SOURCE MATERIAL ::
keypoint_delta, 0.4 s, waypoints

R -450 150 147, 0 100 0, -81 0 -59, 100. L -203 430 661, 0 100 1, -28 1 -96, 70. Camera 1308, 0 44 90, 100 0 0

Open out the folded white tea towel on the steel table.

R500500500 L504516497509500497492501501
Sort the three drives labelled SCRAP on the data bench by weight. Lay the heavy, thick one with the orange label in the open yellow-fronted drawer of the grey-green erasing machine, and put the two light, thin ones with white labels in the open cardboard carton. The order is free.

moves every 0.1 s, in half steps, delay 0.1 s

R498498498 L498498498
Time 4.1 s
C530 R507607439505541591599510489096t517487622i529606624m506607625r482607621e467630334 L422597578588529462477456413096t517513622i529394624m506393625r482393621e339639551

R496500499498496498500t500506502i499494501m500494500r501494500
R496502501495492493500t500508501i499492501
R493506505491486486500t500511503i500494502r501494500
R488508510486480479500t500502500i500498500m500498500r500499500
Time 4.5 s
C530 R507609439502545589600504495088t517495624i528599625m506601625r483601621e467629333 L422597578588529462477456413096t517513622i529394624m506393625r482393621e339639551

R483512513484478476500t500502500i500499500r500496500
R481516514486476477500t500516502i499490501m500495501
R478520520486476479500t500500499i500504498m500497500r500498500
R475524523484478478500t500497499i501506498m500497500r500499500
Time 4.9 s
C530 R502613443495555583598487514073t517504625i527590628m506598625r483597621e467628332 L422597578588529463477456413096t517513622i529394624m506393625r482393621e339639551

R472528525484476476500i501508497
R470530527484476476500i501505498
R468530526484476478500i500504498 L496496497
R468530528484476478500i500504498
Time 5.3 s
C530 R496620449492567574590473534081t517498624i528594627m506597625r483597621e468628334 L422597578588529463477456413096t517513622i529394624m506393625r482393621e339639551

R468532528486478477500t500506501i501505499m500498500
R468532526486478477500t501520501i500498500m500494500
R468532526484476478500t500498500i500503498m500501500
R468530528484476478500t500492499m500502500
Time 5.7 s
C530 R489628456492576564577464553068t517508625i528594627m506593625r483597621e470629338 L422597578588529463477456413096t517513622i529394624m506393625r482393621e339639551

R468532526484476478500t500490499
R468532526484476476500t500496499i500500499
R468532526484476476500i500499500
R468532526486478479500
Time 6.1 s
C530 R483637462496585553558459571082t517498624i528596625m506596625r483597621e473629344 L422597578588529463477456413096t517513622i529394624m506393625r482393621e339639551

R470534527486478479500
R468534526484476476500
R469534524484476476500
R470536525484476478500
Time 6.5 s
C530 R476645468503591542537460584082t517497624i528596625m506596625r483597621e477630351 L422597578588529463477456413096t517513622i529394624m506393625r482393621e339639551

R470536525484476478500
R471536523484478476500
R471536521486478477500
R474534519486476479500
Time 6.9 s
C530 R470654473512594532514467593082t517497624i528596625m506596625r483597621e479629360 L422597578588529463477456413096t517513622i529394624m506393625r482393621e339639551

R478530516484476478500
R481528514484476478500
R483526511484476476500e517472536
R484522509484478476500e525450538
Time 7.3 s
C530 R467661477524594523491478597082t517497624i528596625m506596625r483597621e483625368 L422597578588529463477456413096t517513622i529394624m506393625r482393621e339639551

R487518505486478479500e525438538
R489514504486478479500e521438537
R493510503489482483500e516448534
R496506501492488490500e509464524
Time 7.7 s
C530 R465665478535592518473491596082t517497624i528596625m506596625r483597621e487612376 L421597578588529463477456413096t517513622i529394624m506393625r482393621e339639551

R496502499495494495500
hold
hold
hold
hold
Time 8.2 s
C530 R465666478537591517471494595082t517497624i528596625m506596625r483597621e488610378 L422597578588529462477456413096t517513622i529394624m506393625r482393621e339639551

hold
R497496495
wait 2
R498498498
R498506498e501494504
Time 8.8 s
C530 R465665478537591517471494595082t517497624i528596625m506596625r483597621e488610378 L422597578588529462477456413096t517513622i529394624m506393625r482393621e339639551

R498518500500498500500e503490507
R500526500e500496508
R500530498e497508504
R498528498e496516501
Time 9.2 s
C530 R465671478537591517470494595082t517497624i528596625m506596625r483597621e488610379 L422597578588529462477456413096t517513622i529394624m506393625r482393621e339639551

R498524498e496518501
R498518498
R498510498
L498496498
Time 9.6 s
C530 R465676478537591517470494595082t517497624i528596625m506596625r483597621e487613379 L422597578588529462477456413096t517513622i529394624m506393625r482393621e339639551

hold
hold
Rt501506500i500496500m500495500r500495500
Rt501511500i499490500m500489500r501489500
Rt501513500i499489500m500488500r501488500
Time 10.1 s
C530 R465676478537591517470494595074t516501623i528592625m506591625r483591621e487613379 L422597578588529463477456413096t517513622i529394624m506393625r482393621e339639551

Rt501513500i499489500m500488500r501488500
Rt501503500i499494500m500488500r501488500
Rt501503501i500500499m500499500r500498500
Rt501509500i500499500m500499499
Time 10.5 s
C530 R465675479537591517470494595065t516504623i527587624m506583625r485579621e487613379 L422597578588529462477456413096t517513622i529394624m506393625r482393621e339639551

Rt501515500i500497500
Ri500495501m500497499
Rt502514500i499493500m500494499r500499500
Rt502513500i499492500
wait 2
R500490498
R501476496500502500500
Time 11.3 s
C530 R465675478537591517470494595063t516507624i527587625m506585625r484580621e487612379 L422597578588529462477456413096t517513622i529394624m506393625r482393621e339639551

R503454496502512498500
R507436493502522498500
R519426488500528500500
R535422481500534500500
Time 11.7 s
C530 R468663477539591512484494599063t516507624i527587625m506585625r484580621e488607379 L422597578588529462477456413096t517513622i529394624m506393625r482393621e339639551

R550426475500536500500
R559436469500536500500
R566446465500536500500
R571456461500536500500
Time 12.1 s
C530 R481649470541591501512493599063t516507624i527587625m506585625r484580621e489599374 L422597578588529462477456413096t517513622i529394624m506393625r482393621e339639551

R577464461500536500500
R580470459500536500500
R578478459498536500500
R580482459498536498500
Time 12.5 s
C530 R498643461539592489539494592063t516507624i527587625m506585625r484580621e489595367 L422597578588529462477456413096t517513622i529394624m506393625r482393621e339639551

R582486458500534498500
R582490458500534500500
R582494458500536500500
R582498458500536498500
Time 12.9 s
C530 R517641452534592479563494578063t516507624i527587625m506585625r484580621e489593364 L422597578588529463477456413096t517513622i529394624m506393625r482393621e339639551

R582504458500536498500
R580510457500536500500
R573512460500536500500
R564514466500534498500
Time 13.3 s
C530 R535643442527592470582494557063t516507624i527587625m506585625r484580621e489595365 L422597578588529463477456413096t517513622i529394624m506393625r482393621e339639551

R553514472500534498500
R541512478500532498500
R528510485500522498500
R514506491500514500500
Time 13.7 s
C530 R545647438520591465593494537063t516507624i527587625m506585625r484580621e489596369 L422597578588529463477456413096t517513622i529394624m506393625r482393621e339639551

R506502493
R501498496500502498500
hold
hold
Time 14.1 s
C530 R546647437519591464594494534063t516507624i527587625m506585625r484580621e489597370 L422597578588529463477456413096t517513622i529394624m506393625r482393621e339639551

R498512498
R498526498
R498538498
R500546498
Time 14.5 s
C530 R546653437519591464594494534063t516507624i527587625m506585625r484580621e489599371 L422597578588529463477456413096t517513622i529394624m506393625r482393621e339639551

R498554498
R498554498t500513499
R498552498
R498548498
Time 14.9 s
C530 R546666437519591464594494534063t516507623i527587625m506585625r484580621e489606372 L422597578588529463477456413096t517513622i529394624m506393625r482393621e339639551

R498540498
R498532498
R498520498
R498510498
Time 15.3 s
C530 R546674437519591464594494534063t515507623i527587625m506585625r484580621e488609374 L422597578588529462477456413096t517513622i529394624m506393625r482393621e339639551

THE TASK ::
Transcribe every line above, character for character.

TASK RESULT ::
keypoint_delta, 0.4 s, waypoints

R -450 150 147, 0 100 0, -81 0 -59, 100. L -203 430 661, 0 100 1, -28 1 -96, 70. Camera 1308, 0 44 90, 100 0 0

Open out the folded white tea towel on the steel table.

R500500500 L504516497509500497492501501
Sort the three drives labelled SCRAP on the data bench by weight. Lay the heavy, thick one with the orange label in the open yellow-fronted drawer of the grey-green erasing machine, and put the two light, thin ones with white labels in the open cardboard carton. The order is free.

moves every 0.1 s, in half steps, delay 0.1 s

R498498498 L498498498
Time 4.1 s
C530 R507607439505541591599510489096t517487622i529606624m506607625r482607621e467630334 L422597578588529462477456413096t517513622i529394624m506393625r482393621e339639551

R496500499498496498500t500506502i499494501m500494500r501494500
R496502501495492493500t500508501i499492501
R493506505491486486500t500511503i500494502r501494500
R488508510486480479500t500502500i500498500m500498500r500499500
Time 4.5 s
C530 R507609439502545589600504495088t517495624i528599625m506601625r483601621e467629333 L422597578588529462477456413096t517513622i529394624m506393625r482393621e339639551

R483512513484478476500t500502500i500499500r500496500
R481516514486476477500t500516502i499490501m500495501
R478520520486476479500t500500499i500504498m500497500r500498500
R475524523484478478500t500497499i501506498m500497500r500499500
Time 4.9 s
C530 R502613443495555583598487514073t517504625i527590628m506598625r483597621e467628332 L422597578588529463477456413096t517513622i529394624m506393625r482393621e339639551

R472528525484476476500i501508497
R470530527484476476500i501505498
R468530526484476478500i500504498 L496496497
R468530528484476478500i500504498
Time 5.3 s
C530 R496620449492567574590473534081t517498624i528594627m506597625r483597621e468628334 L422597578588529463477456413096t517513622i529394624m506393625r482393621e339639551

R468532528486478477500t500506501i501505499m500498500
R468532526486478477500t501520501i500498500m500494500
R468532526484476478500t500498500i500503498m500501500
R468530528484476478500t500492499m500502500
Time 5.7 s
C530 R489628456492576564577464553068t517508625i528594627m506593625r483597621e470629338 L422597578588529463477456413096t517513622i529394624m506393625r482393621e339639551

R468532526484476478500t500490499
R468532526484476476500t500496499i500500499
R468532526484476476500i500499500
R468532526486478479500
Time 6.1 s
C530 R483637462496585553558459571082t517498624i528596625m506596625r483597621e473629344 L422597578588529463477456413096t517513622i529394624m506393625r482393621e339639551

R470534527486478479500
R468534526484476476500
R469534524484476476500
R470536525484476478500
Time 6.5 s
C530 R476645468503591542537460584082t517497624i528596625m506596625r483597621e477630351 L422597578588529463477456413096t517513622i529394624m506393625r482393621e339639551

R470536525484476478500
R471536523484478476500
R471536521486478477500
R474534519486476479500
Time 6.9 s
C530 R470654473512594532514467593082t517497624i528596625m506596625r483597621e479629360 L422597578588529463477456413096t517513622i529394624m506393625r482393621e339639551

R478530516484476478500
R481528514484476478500
R483526511484476476500e517472536
R484522509484478476500e525450538
Time 7.3 s
C530 R467661477524594523491478597082t517497624i528596625m506596625r483597621e483625368 L422597578588529463477456413096t517513622i529394624m506393625r482393621e339639551

R487518505486478479500e525438538
R489514504486478479500e521438537
R493510503489482483500e516448534
R496506501492488490500e509464524
Time 7.7 s
C530 R465665478535592518473491596082t517497624i528596625m506596625r483597621e487612376 L421597578588529463477456413096t517513622i529394624m506393625r482393621e339639551

R496502499495494495500
hold
hold
hold
hold
Time 8.2 s
C530 R465666478537591517471494595082t517497624i528596625m506596625r483597621e488610378 L422597578588529462477456413096t517513622i529394624m506393625r482393621e339639551

hold
R497496495
wait 2
R498498498
R498506498e501494504
Time 8.8 s
C530 R465665478537591517471494595082t517497624i528596625m506596625r483597621e488610378 L422597578588529462477456413096t517513622i529394624m506393625r482393621e339639551

R498518500500498500500e503490507
R500526500e500496508
R500530498e497508504
R498528498e496516501
Time 9.2 s
C530 R465671478537591517470494595082t517497624i528596625m506596625r483597621e488610379 L422597578588529462477456413096t517513622i529394624m506393625r482393621e339639551

R498524498e496518501
R498518498
R498510498
L498496498
Time 9.6 s
C530 R465676478537591517470494595082t517497624i528596625m506596625r483597621e487613379 L422597578588529462477456413096t517513622i529394624m506393625r482393621e339639551

hold
hold
Rt501506500i500496500m500495500r500495500
Rt501511500i499490500m500489500r501489500
Rt501513500i499489500m500488500r501488500
Time 10.1 s
C530 R465676478537591517470494595074t516501623i528592625m506591625r483591621e487613379 L422597578588529463477456413096t517513622i529394624m506393625r482393621e339639551

Rt501513500i499489500m500488500r501488500
Rt501503500i499494500m500488500r501488500
Rt501503501i500500499m500499500r500498500
Rt501509500i500499500m500499499
Time 10.5 s
C530 R465675479537591517470494595065t516504623i527587624m506583625r485579621e487613379 L422597578588529462477456413096t517513622i529394624m506393625r482393621e339639551

Rt501515500i500497500
Ri500495501m500497499
Rt502514500i499493500m500494499r500499500
Rt502513500i499492500
wait 2
R500490498
R501476496500502500500
Time 11.3 s
C530 R465675478537591517470494595063t516507624i527587625m506585625r484580621e487612379 L422597578588529462477456413096t517513622i529394624m506393625r482393621e339639551

R503454496502512498500
R507436493502522498500
R519426488500528500500
R535422481500534500500
Time 11.7 s
C530 R468663477539591512484494599063t516507624i527587625m506585625r484580621e488607379 L422597578588529462477456413096t517513622i529394624m506393625r482393621e339639551

R550426475500536500500
R559436469500536500500
R566446465500536500500
R571456461500536500500
Time 12.1 s
C530 R481649470541591501512493599063t516507624i527587625m506585625r484580621e489599374 L422597578588529462477456413096t517513622i529394624m506393625r482393621e339639551

R577464461500536500500
R580470459500536500500
R578478459498536500500
R580482459498536498500
Time 12.5 s
C530 R498643461539592489539494592063t516507624i527587625m506585625r484580621e489595367 L422597578588529462477456413096t517513622i529394624m506393625r482393621e339639551

R582486458500534498500
R582490458500534500500
R582494458500536500500
R582498458500536498500
Time 12.9 s
C530 R517641452534592479563494578063t516507624i527587625m506585625r484580621e489593364 L422597578588529463477456413096t517513622i529394624m506393625r482393621e339639551

R582504458500536498500
R580510457500536500500
R573512460500536500500
R564514466500534498500
Time 13.3 s
C530 R535643442527592470582494557063t516507624i527587625m506585625r484580621e489595365 L422597578588529463477456413096t517513622i529394624m506393625r482393621e339639551

R553514472500534498500
R541512478500532498500
R528510485500522498500
R514506491500514500500
Time 13.7 s
C530 R545647438520591465593494537063t516507624i527587625m506585625r484580621e489596369 L422597578588529463477456413096t517513622i529394624m506393625r482393621e339639551

R506502493
R501498496500502498500
hold
hold
Time 14.1 s
C530 R546647437519591464594494534063t516507624i527587625m506585625r484580621e489597370 L422597578588529463477456413096t517513622i529394624m506393625r482393621e339639551

R498512498
R498526498
R498538498
R500546498
Time 14.5 s
C530 R546653437519591464594494534063t516507624i527587625m506585625r484580621e489599371 L422597578588529463477456413096t517513622i529394624m506393625r482393621e339639551

R498554498
R498554498t500513499
R498552498
R498548498
Time 14.9 s
C530 R546666437519591464594494534063t516507623i527587625m506585625r484580621e489606372 L422597578588529463477456413096t517513622i529394624m506393625r482393621e339639551

R498540498
R498532498
R498520498
R498510498
Time 15.3 s
C530 R546674437519591464594494534063t515507623i527587625m506585625r484580621e488609374 L422597578588529462477456413096t517513622i529394624m506393625r482393621e339639551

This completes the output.